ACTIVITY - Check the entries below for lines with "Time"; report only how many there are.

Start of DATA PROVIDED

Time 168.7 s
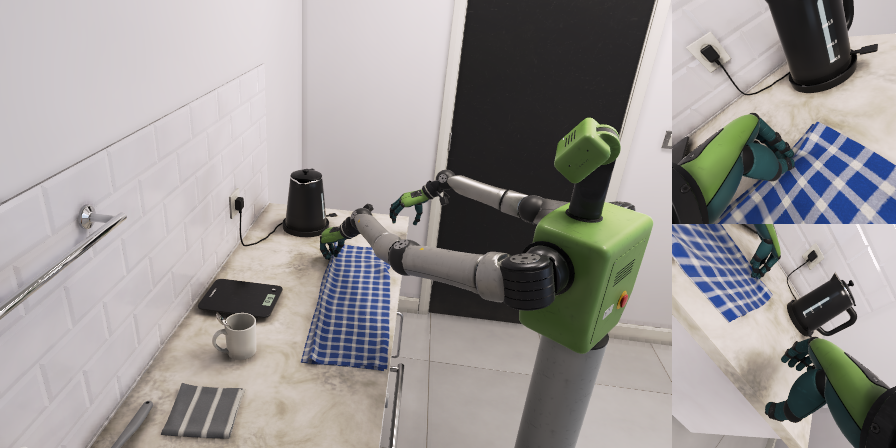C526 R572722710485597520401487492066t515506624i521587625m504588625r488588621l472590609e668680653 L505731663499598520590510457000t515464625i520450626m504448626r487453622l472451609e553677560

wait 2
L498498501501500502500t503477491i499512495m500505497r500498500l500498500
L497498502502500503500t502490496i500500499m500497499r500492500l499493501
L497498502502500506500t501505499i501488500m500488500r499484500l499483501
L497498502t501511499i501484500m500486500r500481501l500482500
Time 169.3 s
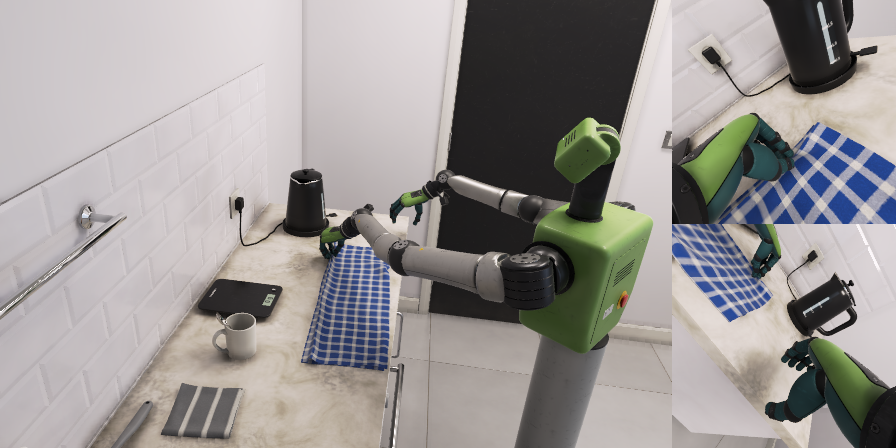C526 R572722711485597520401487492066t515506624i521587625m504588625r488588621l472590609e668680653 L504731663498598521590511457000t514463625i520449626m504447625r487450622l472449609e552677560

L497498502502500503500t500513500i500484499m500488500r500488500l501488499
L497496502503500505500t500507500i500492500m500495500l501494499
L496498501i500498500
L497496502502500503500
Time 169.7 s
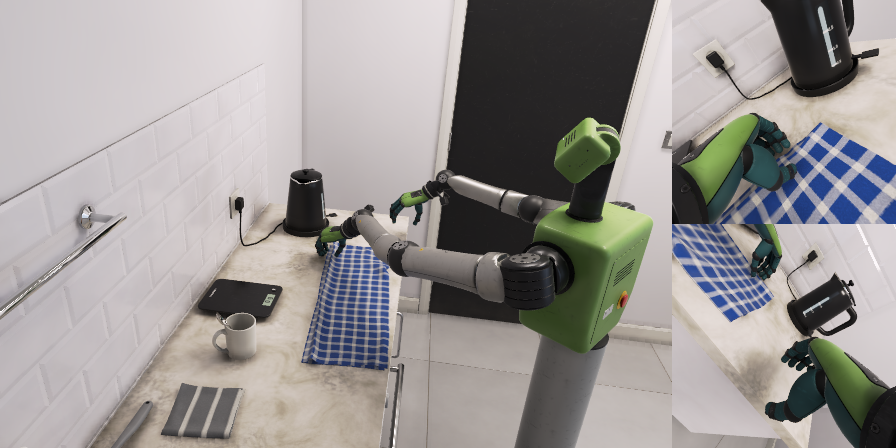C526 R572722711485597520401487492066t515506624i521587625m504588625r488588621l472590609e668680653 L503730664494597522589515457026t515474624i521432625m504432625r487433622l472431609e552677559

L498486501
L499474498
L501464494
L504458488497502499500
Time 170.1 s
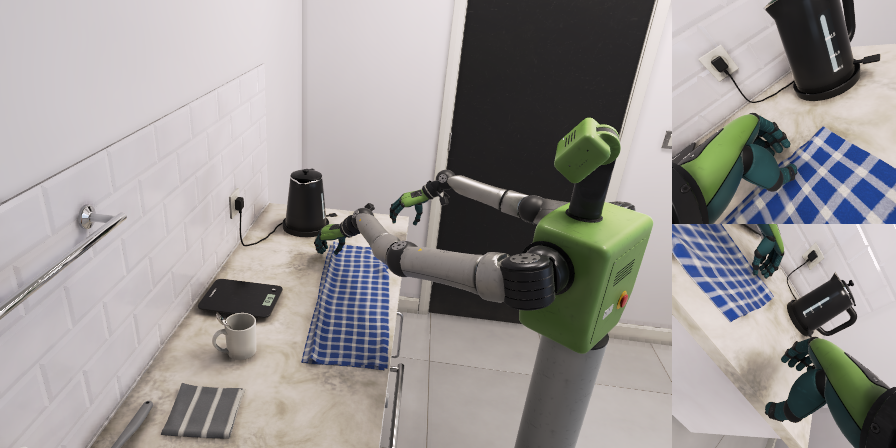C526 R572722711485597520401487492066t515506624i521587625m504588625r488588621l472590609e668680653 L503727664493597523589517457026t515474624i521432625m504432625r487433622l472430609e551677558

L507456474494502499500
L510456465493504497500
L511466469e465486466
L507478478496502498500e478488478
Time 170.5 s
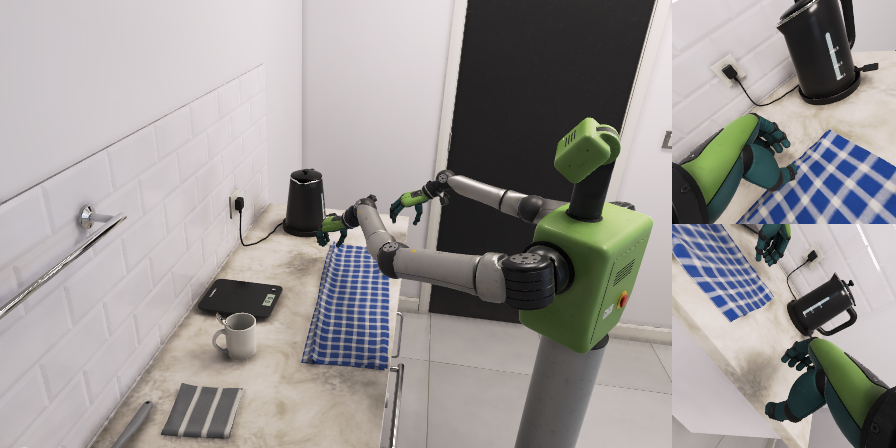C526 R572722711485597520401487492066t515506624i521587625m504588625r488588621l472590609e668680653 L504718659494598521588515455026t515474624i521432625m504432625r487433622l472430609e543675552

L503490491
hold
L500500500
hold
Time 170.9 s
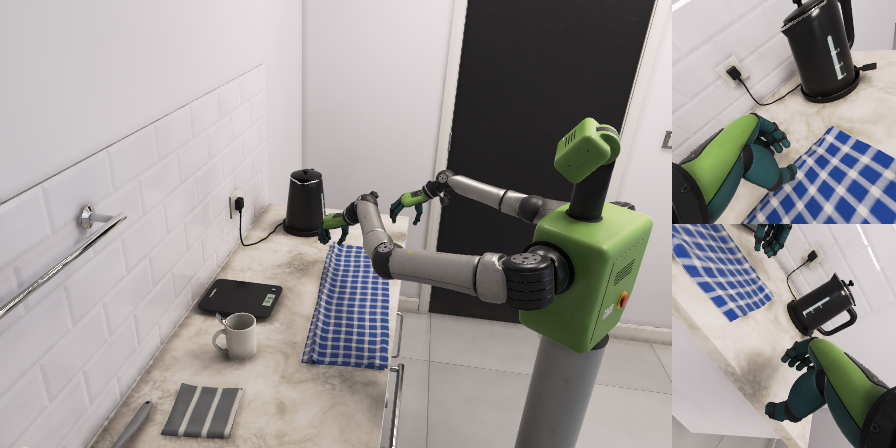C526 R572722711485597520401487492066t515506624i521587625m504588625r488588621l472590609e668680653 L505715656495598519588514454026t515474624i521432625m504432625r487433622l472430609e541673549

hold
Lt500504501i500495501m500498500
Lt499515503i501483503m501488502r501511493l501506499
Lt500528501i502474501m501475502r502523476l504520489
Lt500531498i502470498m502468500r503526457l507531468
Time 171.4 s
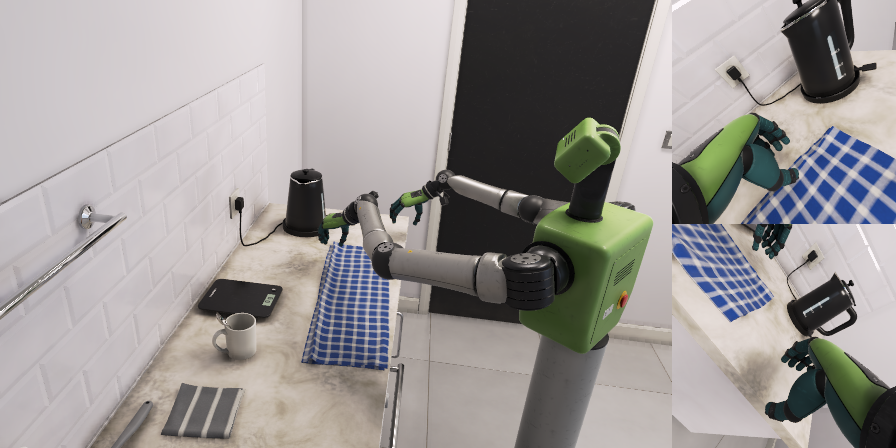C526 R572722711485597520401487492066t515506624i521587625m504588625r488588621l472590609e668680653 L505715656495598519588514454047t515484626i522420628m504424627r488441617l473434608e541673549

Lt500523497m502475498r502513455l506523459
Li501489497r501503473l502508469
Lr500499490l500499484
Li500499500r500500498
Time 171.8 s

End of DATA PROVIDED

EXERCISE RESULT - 8